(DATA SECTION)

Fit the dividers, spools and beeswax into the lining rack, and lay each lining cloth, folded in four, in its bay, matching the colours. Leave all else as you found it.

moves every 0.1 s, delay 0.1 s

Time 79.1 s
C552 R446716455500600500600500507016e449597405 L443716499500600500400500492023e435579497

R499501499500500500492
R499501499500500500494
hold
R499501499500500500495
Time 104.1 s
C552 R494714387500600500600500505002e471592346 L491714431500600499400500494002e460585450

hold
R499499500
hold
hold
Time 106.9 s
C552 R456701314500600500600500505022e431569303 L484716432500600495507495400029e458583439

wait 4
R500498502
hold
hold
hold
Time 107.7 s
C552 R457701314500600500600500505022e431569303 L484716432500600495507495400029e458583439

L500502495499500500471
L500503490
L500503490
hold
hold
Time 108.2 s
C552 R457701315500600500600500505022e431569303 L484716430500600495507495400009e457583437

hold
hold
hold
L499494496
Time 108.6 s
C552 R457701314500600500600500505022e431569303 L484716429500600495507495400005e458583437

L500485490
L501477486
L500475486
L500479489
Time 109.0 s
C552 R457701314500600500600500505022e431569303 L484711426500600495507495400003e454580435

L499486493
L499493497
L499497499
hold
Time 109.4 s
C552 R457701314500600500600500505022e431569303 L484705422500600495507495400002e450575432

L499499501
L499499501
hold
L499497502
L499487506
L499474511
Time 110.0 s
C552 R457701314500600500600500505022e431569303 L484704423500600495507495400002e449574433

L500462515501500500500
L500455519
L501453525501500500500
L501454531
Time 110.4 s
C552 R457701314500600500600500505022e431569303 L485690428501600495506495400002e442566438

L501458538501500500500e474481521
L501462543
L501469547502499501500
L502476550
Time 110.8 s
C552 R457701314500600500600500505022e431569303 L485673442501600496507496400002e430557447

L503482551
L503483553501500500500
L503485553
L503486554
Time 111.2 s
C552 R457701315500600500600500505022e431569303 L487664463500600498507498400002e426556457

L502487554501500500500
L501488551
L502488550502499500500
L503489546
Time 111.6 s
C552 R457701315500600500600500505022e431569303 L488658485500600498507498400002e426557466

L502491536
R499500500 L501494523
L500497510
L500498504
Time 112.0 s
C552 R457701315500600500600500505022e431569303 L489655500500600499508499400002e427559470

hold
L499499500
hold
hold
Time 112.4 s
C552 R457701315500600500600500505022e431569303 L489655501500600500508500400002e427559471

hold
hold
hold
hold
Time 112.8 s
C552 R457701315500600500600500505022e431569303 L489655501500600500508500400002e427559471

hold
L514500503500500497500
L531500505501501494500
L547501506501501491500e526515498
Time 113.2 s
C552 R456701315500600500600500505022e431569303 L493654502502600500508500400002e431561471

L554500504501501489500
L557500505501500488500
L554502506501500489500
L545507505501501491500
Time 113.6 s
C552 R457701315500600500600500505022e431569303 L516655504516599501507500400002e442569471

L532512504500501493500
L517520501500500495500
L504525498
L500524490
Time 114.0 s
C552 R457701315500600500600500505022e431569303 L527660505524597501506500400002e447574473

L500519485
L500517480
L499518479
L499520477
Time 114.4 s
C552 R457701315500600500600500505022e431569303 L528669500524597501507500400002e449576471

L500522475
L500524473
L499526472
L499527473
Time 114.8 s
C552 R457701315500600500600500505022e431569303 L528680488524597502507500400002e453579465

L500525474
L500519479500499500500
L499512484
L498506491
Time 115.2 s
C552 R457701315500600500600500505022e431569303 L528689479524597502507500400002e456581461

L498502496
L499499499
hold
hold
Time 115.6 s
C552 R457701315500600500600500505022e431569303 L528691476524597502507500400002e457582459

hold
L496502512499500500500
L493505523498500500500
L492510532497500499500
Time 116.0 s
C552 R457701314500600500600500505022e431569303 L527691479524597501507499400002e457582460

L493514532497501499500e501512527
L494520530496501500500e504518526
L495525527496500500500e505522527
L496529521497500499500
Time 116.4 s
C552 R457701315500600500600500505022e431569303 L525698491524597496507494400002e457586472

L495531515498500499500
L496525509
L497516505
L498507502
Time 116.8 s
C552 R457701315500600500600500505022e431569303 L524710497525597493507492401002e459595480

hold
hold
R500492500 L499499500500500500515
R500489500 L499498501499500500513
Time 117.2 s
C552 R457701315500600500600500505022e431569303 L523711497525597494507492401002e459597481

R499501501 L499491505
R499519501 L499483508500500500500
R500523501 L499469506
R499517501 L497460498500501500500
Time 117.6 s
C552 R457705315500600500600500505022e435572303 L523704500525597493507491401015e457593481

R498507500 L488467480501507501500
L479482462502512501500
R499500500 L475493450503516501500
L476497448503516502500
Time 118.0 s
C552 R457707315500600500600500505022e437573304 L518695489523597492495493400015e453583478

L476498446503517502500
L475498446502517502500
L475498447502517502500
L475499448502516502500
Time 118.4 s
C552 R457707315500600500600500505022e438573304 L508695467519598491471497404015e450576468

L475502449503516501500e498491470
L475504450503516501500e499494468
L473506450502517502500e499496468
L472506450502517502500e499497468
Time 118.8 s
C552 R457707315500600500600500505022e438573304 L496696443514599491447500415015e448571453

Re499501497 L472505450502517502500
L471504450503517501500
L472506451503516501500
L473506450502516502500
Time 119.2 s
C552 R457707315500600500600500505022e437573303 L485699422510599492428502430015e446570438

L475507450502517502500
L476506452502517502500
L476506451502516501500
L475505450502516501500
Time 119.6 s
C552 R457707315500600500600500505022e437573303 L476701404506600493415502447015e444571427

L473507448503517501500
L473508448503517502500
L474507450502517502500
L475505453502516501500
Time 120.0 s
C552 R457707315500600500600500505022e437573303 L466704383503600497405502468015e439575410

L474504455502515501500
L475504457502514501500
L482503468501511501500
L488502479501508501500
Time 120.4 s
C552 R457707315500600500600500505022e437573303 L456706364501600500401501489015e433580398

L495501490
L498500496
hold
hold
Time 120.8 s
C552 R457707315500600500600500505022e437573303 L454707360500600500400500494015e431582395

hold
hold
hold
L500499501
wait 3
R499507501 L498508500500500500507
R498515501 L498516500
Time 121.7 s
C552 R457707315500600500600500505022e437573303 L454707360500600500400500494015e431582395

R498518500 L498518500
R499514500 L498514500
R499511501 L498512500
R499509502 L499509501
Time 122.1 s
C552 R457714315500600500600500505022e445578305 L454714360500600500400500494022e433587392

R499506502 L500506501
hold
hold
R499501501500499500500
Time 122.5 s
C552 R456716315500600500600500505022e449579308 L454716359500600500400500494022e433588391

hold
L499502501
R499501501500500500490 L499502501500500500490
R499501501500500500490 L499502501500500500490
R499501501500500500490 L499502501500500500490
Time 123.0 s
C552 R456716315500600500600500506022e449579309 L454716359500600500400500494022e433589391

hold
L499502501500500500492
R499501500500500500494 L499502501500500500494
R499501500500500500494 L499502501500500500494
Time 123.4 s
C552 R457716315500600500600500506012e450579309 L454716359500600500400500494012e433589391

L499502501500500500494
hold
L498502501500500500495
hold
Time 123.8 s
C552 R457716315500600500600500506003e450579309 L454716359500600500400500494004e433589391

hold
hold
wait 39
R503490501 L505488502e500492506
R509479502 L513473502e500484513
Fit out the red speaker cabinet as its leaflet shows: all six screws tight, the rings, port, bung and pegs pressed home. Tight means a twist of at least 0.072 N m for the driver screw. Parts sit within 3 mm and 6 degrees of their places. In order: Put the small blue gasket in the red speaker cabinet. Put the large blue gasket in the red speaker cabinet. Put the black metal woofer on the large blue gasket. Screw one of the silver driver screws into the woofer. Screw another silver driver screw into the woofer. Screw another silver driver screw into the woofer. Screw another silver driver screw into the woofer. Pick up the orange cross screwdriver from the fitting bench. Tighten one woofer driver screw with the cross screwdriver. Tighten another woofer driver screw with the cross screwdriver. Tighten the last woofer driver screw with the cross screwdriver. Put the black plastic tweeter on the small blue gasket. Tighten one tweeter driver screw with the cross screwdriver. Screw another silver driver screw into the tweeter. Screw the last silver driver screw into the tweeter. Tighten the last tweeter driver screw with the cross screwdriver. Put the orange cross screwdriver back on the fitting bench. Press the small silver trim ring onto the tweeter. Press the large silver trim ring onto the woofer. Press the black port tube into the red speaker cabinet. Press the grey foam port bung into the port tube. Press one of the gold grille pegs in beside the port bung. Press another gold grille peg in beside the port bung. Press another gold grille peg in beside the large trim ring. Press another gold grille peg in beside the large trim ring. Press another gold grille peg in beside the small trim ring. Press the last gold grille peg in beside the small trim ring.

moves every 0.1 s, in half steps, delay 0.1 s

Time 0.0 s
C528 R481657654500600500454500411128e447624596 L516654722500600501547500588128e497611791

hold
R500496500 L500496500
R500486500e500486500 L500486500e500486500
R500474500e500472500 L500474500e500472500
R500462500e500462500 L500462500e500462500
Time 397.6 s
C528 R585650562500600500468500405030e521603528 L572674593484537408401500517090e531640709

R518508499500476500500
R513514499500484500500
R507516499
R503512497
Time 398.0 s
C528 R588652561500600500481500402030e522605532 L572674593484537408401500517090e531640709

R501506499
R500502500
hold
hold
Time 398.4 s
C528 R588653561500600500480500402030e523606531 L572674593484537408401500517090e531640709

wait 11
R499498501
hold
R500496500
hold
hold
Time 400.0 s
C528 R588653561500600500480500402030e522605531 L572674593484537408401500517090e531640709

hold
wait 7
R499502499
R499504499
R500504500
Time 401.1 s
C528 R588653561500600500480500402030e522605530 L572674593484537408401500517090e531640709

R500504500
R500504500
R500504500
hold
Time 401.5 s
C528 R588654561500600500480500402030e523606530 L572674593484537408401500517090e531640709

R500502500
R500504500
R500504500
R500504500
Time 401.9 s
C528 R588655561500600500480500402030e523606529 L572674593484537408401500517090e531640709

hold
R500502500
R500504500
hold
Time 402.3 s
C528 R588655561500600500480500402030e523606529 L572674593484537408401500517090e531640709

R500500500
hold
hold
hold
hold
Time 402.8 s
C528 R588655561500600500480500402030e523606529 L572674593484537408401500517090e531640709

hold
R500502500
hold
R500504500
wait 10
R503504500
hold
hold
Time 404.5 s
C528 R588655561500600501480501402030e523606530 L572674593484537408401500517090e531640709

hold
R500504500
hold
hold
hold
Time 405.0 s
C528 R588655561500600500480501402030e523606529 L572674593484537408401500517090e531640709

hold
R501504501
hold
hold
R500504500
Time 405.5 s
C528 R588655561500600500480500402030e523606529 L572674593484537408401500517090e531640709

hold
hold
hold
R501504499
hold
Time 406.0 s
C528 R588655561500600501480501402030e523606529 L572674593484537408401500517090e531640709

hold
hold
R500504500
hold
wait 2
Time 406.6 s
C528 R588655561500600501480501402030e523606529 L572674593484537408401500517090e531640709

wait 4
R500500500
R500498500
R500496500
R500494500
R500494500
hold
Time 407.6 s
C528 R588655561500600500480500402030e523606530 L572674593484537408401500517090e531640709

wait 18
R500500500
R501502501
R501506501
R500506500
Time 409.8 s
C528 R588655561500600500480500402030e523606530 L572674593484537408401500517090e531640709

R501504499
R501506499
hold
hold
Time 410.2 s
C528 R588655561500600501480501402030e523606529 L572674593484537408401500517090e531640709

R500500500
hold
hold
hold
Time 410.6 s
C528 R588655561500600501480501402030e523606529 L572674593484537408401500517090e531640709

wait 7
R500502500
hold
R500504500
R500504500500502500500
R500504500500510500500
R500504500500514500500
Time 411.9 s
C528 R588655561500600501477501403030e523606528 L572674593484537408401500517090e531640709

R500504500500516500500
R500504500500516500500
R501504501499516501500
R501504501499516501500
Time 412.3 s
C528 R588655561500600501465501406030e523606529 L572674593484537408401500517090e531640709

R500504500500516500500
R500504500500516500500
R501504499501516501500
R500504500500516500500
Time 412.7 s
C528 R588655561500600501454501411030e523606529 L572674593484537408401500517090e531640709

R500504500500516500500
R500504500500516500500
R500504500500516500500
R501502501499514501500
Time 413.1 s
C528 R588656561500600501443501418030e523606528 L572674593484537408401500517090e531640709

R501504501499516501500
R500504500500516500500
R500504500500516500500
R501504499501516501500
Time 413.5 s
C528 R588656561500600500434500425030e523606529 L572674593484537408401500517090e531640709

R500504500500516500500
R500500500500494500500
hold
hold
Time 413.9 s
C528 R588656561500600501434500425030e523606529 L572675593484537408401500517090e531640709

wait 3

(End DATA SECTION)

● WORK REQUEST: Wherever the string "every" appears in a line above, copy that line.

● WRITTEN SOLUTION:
moves every 0.1 s, delay 0.1 s
moves every 0.1 s, in half steps, delay 0.1 s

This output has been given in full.